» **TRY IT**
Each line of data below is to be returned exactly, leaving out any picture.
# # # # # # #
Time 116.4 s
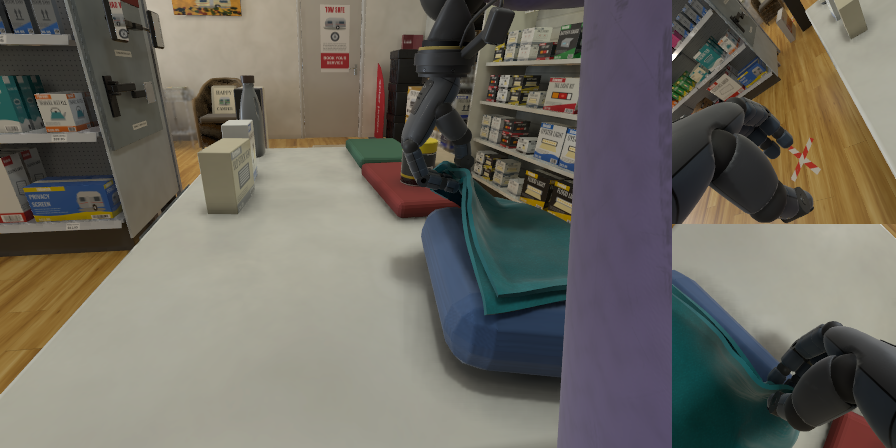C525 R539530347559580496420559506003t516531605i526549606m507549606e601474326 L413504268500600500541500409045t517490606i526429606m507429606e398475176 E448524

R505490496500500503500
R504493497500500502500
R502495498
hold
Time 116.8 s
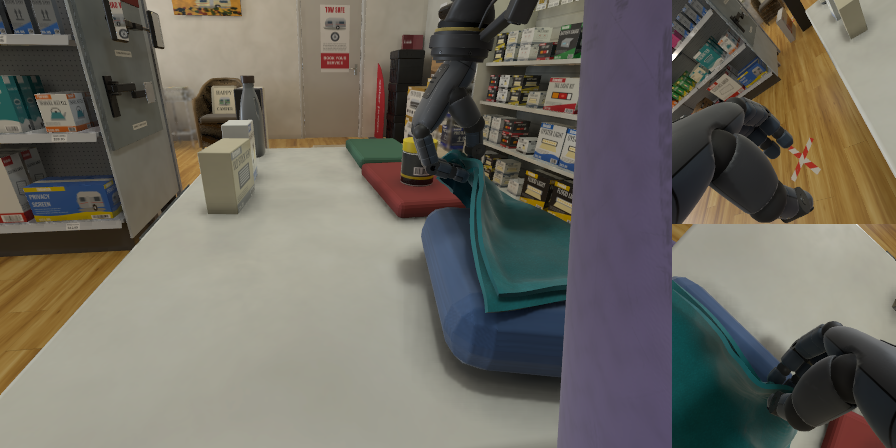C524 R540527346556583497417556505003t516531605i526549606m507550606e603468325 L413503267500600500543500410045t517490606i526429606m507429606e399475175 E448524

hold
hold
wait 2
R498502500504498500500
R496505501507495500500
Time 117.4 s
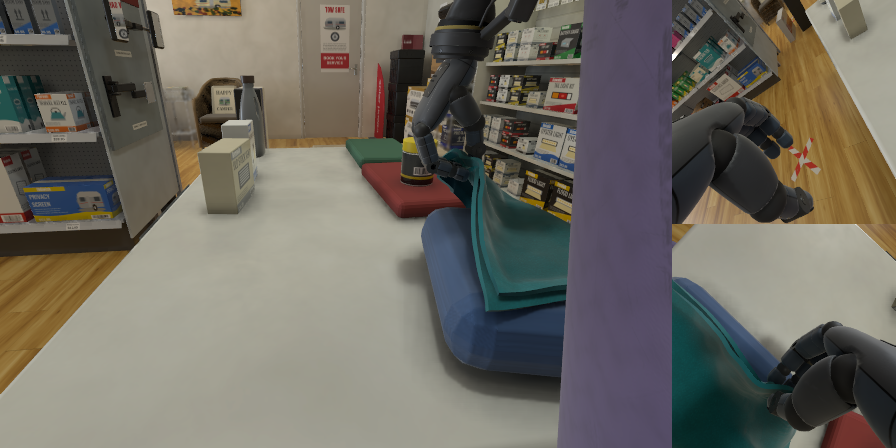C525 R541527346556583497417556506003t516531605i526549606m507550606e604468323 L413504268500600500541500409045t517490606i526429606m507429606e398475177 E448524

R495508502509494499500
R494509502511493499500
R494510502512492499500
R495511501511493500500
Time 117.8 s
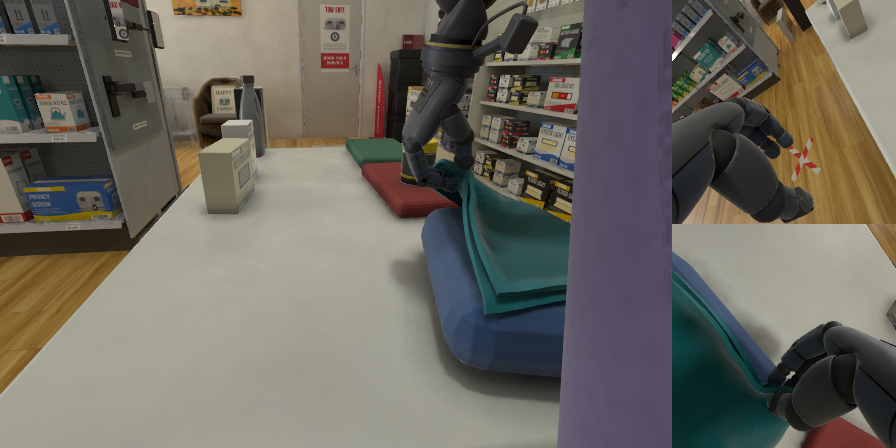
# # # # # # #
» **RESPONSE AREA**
Time 116.4 s
C525 R539530347559580496420559506003t516531605i526549606m507549606e601474326 L413504268500600500541500409045t517490606i526429606m507429606e398475176 E448524

R505490496500500503500
R504493497500500502500
R502495498
hold
Time 116.8 s
C524 R540527346556583497417556505003t516531605i526549606m507550606e603468325 L413503267500600500543500410045t517490606i526429606m507429606e399475175 E448524

hold
hold
wait 2
R498502500504498500500
R496505501507495500500
Time 117.4 s
C525 R541527346556583497417556506003t516531605i526549606m507550606e604468323 L413504268500600500541500409045t517490606i526429606m507429606e398475177 E448524

R495508502509494499500
R494509502511493499500
R494510502512492499500
R495511501511493500500
Time 117.8 s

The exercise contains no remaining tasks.